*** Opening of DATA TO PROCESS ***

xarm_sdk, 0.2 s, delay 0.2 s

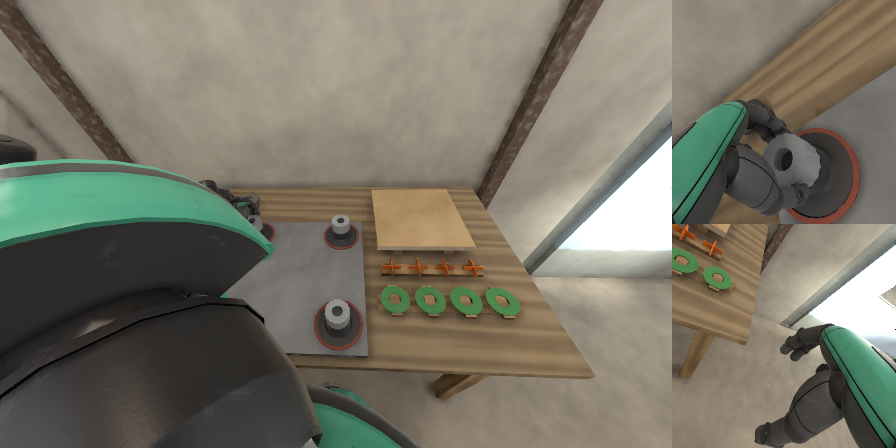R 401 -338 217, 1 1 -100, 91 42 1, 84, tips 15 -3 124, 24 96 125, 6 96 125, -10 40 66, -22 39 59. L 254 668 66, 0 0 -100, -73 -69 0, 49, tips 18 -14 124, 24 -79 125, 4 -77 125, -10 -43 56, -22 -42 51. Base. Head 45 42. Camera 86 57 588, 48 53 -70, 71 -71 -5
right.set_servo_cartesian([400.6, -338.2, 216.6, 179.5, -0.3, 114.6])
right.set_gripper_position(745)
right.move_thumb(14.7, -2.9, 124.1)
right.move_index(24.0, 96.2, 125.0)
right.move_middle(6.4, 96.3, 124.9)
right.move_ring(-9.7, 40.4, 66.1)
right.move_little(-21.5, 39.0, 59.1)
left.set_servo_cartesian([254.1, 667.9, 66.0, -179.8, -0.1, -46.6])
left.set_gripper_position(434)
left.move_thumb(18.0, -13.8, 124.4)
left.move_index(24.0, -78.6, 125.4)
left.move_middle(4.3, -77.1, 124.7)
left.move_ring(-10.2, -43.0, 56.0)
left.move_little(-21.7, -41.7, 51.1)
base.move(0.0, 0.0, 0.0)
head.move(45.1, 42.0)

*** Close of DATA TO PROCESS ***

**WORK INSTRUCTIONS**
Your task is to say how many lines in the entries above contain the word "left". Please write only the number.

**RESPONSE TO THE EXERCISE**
7